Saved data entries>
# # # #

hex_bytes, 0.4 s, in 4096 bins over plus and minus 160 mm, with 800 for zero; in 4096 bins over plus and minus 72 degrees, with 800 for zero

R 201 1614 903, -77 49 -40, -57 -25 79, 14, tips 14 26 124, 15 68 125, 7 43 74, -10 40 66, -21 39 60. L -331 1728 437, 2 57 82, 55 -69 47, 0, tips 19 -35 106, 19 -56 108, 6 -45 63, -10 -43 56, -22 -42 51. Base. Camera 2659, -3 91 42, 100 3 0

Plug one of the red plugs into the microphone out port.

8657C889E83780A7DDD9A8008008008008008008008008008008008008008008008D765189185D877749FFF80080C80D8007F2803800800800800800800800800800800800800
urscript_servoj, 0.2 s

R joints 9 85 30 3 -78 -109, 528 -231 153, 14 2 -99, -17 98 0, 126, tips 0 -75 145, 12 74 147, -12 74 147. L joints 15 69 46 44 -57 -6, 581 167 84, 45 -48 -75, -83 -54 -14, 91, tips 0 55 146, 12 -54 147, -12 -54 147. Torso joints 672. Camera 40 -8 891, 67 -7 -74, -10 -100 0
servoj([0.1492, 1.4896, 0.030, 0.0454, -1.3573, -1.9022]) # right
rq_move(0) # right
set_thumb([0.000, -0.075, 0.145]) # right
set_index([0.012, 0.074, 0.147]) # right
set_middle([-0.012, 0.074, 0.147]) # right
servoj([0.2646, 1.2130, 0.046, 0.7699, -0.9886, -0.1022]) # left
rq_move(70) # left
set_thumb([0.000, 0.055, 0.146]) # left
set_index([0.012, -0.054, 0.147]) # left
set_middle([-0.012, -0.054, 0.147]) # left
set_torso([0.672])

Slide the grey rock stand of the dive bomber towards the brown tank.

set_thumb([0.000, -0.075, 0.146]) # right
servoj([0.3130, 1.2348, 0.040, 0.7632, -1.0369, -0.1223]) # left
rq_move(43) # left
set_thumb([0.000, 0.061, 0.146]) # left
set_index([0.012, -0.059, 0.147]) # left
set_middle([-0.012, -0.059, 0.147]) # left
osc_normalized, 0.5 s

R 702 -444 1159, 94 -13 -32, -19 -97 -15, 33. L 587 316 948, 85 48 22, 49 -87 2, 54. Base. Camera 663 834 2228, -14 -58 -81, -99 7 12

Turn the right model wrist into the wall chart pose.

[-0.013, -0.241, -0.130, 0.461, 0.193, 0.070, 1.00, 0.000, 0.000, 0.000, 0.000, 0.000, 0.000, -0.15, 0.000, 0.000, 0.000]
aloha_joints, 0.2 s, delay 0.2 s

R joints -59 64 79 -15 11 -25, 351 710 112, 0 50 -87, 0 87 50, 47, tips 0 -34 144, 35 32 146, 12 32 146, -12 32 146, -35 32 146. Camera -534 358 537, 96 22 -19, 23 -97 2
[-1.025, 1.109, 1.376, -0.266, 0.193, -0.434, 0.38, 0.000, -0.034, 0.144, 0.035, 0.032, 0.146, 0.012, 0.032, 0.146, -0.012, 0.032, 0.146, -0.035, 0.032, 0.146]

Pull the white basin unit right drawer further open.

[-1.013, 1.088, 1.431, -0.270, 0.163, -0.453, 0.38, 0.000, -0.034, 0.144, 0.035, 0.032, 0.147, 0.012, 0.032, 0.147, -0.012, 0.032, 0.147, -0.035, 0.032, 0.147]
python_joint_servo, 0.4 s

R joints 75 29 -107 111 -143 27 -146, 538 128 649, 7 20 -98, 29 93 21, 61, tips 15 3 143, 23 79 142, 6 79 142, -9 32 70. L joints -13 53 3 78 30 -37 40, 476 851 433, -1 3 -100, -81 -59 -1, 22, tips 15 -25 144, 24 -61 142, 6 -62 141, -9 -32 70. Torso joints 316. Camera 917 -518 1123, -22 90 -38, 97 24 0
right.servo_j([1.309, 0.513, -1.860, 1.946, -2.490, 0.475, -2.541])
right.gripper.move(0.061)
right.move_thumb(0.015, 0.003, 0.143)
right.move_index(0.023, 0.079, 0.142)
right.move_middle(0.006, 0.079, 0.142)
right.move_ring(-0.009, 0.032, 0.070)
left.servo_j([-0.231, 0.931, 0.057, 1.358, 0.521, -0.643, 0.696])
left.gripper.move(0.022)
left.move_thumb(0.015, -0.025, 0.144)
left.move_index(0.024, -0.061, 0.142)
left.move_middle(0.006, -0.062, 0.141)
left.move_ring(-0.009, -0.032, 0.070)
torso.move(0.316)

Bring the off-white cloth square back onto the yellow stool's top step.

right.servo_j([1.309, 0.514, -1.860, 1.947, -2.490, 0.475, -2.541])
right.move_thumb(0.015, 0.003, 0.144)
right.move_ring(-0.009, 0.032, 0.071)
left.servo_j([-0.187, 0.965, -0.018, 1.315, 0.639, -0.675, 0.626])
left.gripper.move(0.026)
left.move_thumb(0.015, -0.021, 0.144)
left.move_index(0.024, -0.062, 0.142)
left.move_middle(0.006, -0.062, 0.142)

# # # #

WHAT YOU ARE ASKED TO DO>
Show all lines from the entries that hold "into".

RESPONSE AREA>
Plug one of the red plugs into the microphone out port.
Turn the right model wrist into the wall chart pose.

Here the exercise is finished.